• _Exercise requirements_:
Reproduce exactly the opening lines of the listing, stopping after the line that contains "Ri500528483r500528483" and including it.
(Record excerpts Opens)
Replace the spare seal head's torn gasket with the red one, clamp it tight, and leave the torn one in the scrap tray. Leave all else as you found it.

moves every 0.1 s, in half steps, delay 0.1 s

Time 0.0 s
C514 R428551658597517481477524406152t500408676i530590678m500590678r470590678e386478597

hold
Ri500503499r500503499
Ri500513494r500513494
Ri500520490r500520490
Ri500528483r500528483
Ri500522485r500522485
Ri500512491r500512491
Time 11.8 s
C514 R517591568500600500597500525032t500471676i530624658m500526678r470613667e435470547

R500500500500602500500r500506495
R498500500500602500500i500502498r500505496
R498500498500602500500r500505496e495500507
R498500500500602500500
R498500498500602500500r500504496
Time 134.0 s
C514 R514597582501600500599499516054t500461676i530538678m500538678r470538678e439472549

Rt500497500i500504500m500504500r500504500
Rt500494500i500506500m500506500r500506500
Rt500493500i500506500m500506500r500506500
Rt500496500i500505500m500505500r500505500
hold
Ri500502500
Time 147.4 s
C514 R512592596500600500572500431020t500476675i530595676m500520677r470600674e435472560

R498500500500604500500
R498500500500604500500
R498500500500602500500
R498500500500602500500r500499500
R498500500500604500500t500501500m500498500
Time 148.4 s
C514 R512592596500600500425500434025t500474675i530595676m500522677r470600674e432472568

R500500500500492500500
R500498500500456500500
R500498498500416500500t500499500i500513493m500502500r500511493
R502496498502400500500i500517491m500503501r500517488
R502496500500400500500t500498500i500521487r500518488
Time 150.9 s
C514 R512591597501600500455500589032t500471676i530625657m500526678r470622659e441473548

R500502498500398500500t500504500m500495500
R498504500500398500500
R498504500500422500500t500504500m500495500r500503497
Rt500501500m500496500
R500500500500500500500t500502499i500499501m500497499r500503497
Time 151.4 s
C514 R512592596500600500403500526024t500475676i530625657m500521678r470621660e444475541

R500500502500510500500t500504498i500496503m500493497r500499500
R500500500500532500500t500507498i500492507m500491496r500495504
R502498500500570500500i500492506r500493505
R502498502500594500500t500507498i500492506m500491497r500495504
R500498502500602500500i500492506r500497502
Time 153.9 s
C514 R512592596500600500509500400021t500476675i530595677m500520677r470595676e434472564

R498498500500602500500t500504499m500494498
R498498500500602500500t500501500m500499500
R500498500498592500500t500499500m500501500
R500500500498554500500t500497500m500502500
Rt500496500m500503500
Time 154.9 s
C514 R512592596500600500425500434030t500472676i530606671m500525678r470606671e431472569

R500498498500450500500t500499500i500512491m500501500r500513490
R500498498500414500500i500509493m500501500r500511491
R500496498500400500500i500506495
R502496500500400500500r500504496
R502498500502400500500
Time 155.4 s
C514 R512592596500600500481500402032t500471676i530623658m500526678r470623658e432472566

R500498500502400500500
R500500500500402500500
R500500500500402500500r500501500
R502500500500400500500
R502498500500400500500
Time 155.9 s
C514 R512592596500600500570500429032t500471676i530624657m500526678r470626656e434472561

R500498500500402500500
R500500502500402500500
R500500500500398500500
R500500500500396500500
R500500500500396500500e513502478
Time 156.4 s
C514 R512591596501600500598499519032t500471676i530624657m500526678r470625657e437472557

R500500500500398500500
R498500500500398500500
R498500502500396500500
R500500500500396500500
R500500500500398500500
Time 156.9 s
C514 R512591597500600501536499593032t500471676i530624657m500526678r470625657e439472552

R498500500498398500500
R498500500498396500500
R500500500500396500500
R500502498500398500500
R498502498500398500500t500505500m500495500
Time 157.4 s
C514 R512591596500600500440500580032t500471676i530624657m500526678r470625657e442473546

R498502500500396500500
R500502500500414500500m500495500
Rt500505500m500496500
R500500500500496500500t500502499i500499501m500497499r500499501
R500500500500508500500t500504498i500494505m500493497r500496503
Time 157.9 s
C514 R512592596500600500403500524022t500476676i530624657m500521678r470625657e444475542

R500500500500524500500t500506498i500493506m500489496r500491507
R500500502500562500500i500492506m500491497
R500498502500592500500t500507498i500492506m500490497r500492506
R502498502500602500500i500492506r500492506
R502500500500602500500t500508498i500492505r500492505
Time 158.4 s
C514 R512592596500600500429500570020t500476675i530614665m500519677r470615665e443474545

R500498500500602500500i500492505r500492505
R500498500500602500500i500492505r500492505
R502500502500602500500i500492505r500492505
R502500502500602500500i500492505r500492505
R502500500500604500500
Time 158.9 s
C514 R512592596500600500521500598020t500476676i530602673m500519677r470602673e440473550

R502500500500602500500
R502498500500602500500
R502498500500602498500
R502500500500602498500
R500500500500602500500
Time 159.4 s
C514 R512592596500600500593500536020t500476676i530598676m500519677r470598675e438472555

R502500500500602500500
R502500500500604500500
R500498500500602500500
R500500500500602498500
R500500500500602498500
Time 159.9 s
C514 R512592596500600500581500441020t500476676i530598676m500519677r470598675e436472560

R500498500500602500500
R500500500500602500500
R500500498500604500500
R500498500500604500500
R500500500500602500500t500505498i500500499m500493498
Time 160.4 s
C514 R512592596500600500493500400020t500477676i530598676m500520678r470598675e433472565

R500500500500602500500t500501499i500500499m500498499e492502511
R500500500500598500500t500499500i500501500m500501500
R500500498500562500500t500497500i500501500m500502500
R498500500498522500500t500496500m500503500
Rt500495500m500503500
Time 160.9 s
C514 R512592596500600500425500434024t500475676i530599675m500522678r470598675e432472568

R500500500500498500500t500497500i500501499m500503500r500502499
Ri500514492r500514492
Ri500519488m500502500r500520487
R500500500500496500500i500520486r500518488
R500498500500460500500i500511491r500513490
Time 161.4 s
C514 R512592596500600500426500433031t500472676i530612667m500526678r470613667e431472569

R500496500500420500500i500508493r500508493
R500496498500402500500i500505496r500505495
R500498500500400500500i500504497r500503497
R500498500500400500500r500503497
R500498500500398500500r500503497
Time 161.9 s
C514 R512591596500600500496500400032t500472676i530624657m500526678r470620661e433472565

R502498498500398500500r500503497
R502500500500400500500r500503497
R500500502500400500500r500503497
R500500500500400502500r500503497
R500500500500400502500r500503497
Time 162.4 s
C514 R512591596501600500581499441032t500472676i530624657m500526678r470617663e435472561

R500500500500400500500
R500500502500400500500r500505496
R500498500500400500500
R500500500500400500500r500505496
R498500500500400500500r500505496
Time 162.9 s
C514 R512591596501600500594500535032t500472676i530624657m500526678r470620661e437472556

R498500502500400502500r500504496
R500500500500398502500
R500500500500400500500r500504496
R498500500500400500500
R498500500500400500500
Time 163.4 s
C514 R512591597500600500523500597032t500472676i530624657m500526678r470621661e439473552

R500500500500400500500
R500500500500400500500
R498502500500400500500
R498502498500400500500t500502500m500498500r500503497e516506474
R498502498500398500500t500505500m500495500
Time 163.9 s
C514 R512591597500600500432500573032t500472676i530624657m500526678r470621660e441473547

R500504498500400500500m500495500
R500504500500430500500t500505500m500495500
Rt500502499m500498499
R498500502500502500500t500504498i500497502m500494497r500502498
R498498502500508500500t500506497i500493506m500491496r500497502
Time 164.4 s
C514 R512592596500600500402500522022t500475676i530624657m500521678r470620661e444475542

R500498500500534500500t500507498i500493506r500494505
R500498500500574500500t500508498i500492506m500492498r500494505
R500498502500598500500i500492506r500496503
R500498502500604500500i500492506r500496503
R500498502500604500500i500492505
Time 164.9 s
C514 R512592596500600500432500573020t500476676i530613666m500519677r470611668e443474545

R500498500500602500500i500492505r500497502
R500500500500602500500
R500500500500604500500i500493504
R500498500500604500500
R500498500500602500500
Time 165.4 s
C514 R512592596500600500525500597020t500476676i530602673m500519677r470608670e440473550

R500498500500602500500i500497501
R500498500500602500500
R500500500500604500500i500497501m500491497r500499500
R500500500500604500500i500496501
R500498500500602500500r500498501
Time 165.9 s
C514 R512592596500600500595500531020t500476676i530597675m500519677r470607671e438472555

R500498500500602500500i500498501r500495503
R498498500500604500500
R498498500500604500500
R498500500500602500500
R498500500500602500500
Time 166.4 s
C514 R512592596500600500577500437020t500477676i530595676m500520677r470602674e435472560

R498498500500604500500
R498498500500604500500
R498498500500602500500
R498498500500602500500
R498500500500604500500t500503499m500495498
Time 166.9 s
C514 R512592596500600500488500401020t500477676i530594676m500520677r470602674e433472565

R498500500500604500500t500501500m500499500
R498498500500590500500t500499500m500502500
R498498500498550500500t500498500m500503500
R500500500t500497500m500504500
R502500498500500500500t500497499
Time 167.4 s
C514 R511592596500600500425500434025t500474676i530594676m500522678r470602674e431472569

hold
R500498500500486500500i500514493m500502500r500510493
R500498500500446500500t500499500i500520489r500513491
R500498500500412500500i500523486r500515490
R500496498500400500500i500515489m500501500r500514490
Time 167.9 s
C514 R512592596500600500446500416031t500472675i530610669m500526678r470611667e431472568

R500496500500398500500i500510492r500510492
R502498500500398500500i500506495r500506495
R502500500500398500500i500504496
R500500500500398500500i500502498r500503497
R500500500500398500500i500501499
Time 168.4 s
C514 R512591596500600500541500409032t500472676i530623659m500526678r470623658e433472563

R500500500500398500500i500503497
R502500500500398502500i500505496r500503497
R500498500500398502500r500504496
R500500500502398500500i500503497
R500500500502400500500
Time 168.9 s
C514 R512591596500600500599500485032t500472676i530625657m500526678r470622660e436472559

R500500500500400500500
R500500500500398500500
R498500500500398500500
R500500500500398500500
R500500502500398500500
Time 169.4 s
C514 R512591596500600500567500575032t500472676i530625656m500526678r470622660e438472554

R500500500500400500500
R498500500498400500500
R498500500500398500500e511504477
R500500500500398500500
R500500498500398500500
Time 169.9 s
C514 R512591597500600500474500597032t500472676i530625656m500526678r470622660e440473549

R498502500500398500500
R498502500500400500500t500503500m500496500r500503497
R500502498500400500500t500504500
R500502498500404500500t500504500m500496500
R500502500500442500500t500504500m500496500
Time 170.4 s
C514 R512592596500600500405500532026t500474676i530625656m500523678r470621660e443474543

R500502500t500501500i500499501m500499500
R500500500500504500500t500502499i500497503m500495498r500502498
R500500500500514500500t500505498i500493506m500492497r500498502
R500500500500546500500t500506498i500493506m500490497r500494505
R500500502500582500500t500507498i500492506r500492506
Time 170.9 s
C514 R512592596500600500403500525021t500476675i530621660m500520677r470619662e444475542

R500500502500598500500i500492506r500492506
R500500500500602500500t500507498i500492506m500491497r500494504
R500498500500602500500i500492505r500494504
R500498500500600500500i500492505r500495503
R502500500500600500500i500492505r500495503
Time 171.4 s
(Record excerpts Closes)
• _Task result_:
Replace the spare seal head's torn gasket with the red one, clamp it tight, and leave the torn one in the scrap tray. Leave all else as you found it.

moves every 0.1 s, in half steps, delay 0.1 s

Time 0.0 s
C514 R428551658597517481477524406152t500408676i530590678m500590678r470590678e386478597

hold
Ri500503499r500503499
Ri500513494r500513494
Ri500520490r500520490
Ri500528483r500528483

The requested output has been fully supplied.